The study hints at — though doesn’t definitively explain — why some charter schools are successful.
The latest research can’t show why, overall, Chicago’s charter high schools seem to be high-performing, but it can point to ways they differ from district schools.
Charter high school teachers reported a higher sense of trust and collective responsibility among colleagues. Charter students said their schools were more engaged in helping them plan for life after high school, and teachers said there were greater expectations for college attendance. The schools also had tougher requirements for moving on to the next grade and for graduating high school.
Perhaps surprisingly, charters had a similar number of school days as the district.
Charter schools may have certain advantages over district schools. For instance, charter teachers report that parents are significantly more involved in schools; this may be a reflection of how charters work with parents, but it could also be about the families who select charters (or both).

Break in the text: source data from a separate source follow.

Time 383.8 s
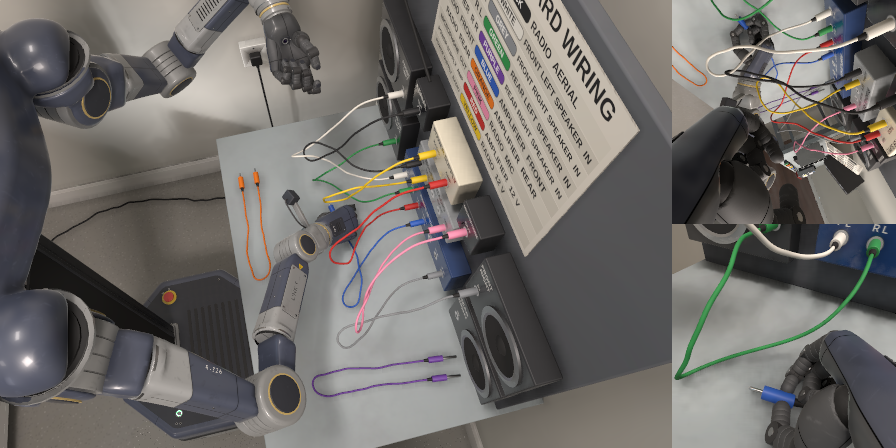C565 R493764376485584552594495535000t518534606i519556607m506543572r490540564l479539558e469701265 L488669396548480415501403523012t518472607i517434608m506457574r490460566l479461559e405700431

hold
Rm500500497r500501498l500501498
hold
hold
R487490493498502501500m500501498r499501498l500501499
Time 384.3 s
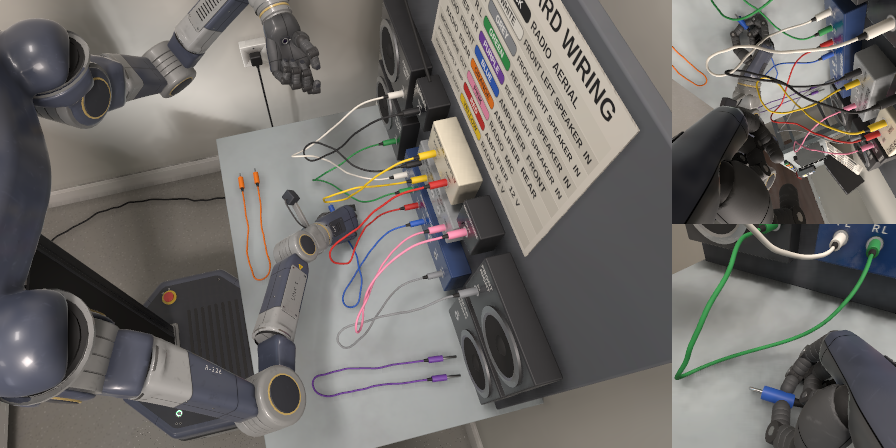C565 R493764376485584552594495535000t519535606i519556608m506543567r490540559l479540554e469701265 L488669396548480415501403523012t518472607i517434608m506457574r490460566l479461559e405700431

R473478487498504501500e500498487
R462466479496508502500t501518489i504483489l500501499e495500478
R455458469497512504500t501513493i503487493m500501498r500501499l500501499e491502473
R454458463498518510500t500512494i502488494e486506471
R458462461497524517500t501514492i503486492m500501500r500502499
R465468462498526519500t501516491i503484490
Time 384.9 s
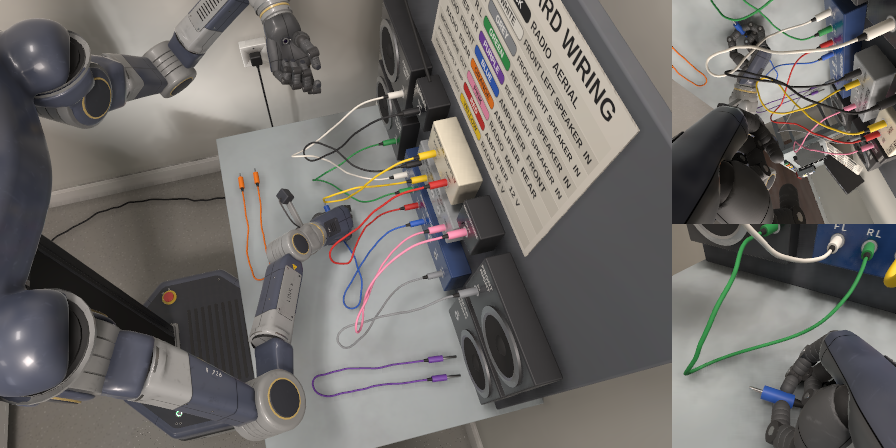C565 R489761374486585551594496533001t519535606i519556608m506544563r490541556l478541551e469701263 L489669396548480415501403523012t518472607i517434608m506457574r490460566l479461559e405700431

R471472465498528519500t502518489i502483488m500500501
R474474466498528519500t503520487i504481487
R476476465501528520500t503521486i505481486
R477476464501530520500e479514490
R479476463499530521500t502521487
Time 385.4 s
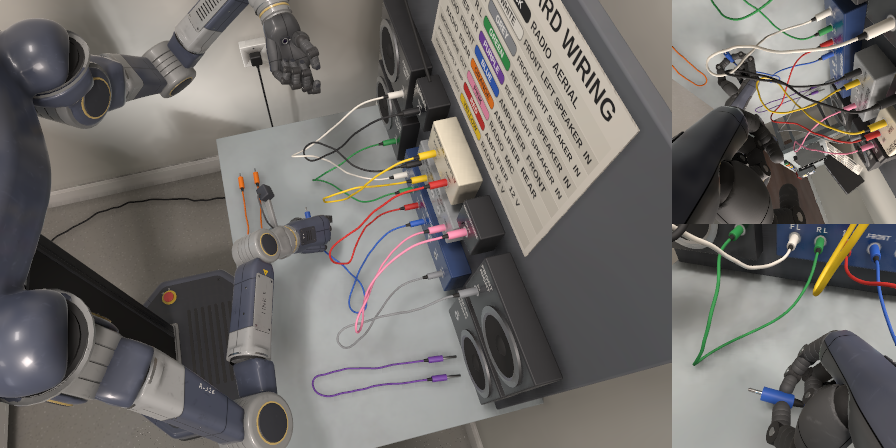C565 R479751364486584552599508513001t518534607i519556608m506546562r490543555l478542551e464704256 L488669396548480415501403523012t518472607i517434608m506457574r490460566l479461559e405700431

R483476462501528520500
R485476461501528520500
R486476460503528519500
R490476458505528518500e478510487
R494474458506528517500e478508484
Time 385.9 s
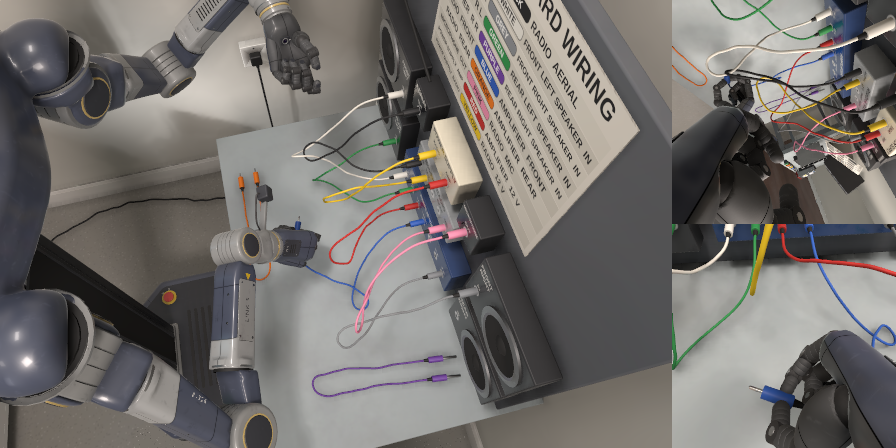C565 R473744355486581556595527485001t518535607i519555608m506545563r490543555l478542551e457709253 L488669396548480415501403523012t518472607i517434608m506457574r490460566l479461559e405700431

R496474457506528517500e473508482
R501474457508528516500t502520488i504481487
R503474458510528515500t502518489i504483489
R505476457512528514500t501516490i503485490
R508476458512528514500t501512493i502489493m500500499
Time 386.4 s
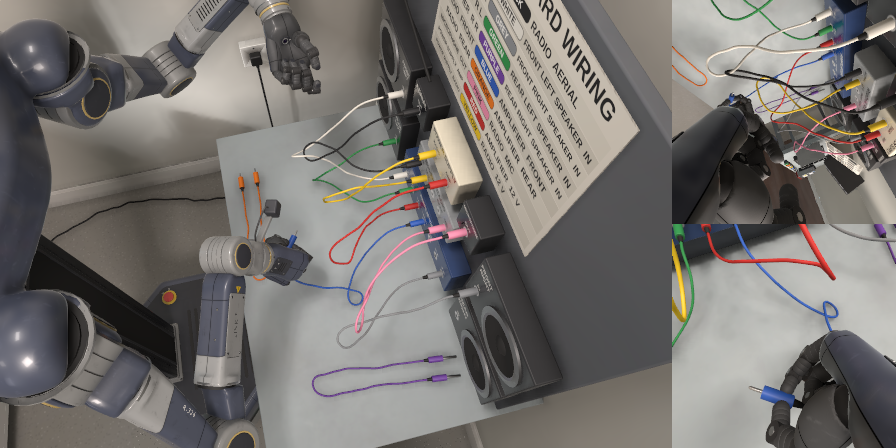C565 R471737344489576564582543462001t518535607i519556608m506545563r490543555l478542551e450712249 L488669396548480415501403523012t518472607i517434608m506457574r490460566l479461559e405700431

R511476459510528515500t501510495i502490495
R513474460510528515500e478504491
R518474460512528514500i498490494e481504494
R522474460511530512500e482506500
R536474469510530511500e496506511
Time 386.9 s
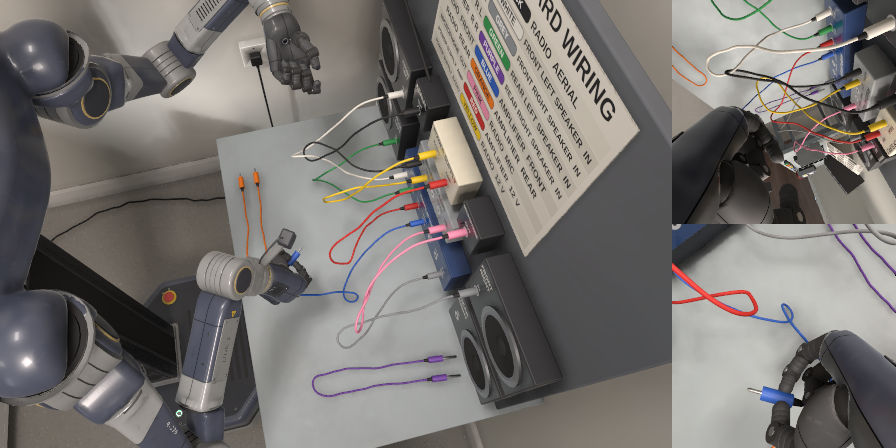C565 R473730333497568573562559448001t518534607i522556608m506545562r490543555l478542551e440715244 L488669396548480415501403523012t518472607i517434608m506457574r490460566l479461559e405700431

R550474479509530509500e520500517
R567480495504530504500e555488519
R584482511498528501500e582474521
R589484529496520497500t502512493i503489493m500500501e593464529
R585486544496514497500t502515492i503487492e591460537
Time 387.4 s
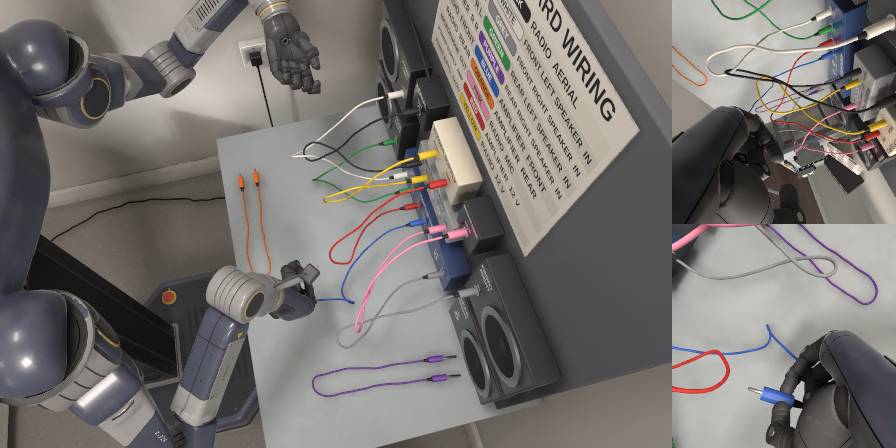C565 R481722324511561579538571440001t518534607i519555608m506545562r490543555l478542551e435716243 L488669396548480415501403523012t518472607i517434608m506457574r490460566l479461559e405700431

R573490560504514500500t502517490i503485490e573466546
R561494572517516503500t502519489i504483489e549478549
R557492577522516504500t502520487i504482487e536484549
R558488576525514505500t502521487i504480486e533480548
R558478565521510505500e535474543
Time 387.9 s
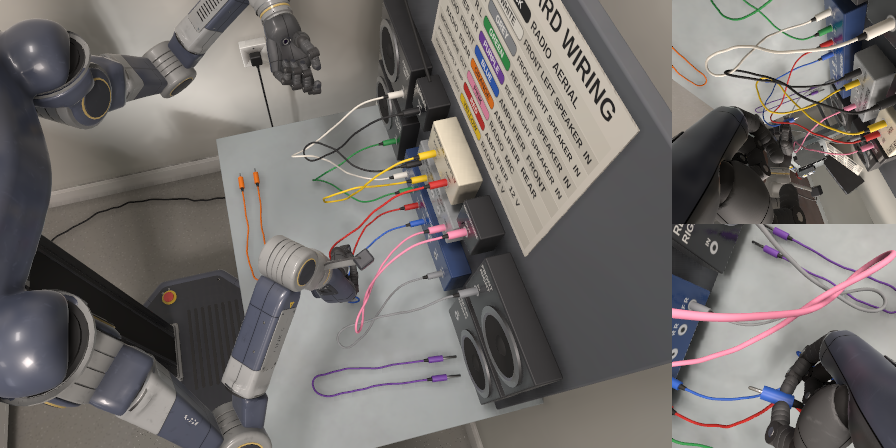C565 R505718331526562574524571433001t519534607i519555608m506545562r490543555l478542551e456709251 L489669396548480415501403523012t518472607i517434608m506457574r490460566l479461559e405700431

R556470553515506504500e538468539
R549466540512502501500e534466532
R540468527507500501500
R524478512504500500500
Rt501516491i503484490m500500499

The fact that charter schools have higher transfer rates may also matter, as does the finding that those students usually end up in district schools. Other research has shown that students entering school mid-year can hurt the performance of their peers, which might be a particular challenge for Chicago’s neighborhood schools.
The study does not look at financial differences across the sectors, including the role of outside money in supporting charter schools, nor does it examine school discipline or student suspension rates.
“What our next steps should be — really understanding best practices in high-performing charter schools is probably at the top of the list,” said Gwynne, the researcher. “To really understand what’s happening on the ground, you need to send researchers into schools.”